Transcript of SSRN-id2589183

  • Electronic copy available at: http://ssrn.com/abstract=2589183

    Civil Rights Policy Mark Tushnet

    Introduction The American understanding of the term civil rights has changed significantly from the founding era to the present. Initially civil rights identified one of three sets of important rights, the others being political and social. Today the term can be used in connection with almost any important right. The right to vote, a quintessential political right in an earlier time, is now a civil right. So is the right to have access to commercial establishments on the same terms as everyone else, which in the nineteenth century would have been regarded as a social right. The idea that there are distinctive social rights has left a residue in a sense that government regulations of private domains such as the home or a business place, in the service of public goals such as nondiscrimination, sometimes might violate rights. Earlier, though, the right in question would have been the social right to associate with whomever one pleases; today the right is the individual and civil right to privacy.

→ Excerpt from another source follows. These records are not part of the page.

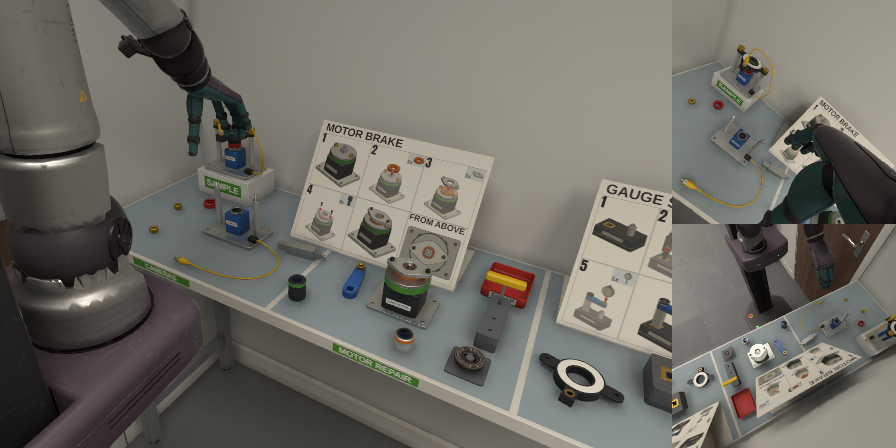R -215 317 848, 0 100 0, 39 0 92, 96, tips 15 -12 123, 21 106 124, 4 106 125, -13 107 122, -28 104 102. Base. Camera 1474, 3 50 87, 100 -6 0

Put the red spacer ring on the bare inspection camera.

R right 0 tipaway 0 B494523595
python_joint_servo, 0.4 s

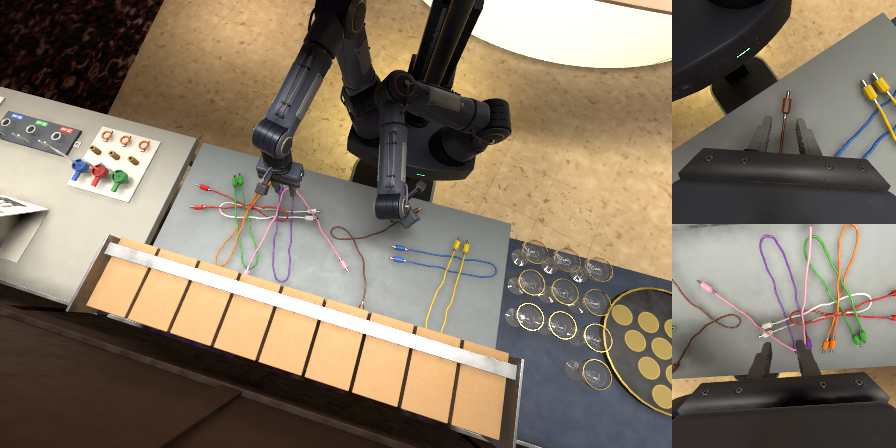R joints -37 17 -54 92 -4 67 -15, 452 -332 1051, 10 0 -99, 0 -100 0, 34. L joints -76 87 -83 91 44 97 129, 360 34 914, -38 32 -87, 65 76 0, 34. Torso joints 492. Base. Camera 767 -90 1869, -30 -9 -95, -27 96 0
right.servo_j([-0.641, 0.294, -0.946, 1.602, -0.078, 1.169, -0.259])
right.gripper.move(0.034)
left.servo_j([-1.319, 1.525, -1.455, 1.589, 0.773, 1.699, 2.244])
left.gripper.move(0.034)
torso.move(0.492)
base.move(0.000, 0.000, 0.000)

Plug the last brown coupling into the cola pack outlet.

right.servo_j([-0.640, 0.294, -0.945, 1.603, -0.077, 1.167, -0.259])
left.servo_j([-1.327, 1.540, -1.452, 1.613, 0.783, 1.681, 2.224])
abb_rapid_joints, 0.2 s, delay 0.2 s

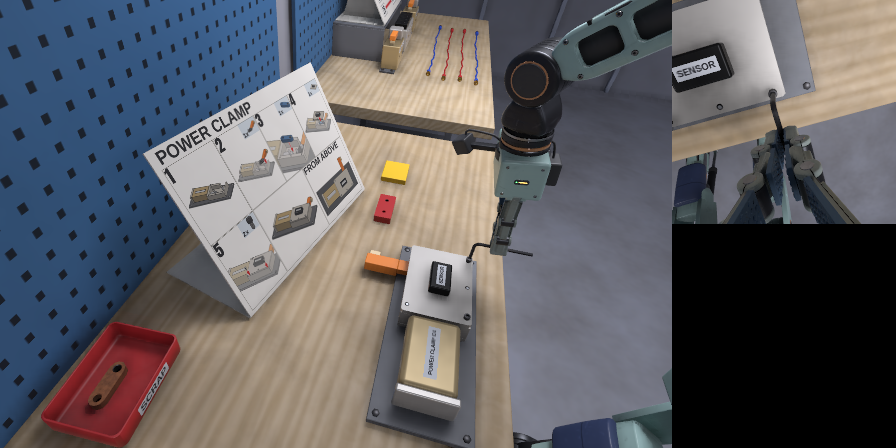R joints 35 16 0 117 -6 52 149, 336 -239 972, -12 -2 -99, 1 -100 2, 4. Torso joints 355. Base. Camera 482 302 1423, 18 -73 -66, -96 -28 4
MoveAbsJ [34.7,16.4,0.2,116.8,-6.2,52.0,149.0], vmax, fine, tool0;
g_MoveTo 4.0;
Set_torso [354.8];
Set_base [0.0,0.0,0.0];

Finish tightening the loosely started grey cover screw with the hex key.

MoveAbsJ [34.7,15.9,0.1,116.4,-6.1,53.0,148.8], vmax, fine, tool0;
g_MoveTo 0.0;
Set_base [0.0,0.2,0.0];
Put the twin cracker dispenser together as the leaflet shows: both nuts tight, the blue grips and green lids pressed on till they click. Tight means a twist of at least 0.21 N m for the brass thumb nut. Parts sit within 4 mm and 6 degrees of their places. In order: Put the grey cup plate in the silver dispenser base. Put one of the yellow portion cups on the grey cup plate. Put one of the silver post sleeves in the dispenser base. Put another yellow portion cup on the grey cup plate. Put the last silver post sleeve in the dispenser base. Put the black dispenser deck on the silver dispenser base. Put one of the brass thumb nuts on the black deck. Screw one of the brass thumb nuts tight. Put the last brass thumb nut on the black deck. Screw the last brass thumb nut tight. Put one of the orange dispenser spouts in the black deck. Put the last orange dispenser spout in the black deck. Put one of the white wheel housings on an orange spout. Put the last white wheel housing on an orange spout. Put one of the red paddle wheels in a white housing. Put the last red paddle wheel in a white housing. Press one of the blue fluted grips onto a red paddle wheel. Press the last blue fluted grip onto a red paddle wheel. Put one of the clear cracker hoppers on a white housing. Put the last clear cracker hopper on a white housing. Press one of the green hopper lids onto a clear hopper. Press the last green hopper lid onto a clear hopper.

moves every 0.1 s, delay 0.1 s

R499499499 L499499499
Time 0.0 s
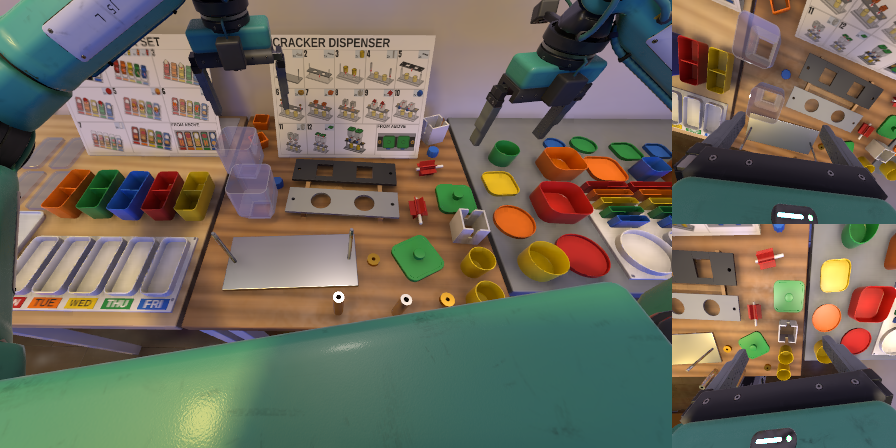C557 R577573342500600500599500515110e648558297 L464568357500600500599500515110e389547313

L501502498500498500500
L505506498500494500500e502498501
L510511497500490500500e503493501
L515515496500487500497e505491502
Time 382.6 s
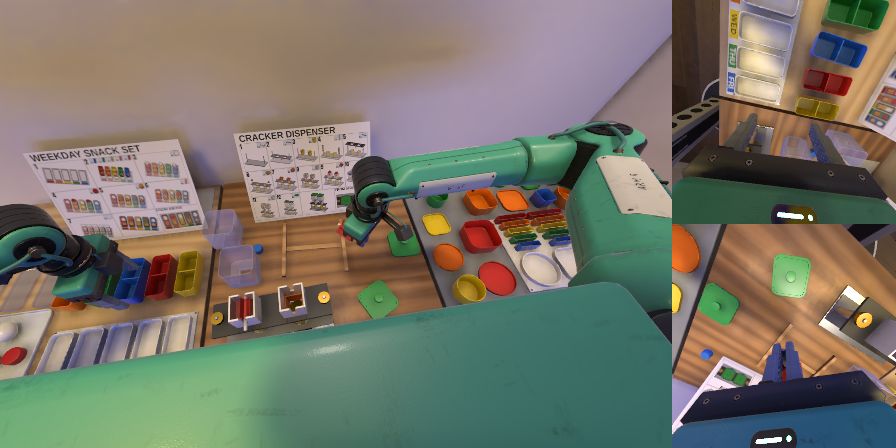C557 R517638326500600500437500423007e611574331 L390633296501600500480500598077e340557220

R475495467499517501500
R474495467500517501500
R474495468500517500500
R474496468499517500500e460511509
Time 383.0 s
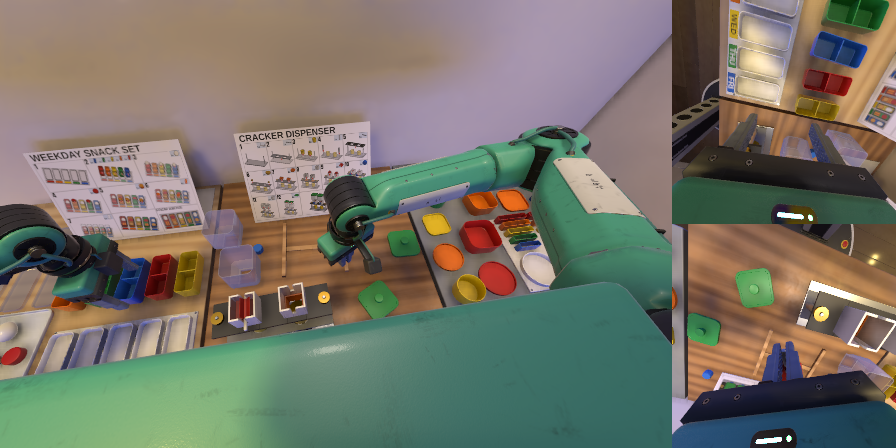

    The expansion of the range of substantive interests covered by the term civil rights has been accompanied by an increasing emphasis on the connection between equality and civil rights. From the late nineteenth century through the first half of the twentieth, the term referred to racial equality with respect to whatever fit into the category, whether property rights, the right to vote, or social rights. Starting roughly in the middle of the twentieth century, civil rights began to be connected to other categories, such as gender, religion, sexual orientation, and by the twenty-first century quite a bit more. It became possible to describe a denial of access to some right or opportunity on the basis of any of these categories as a denial of civil rights.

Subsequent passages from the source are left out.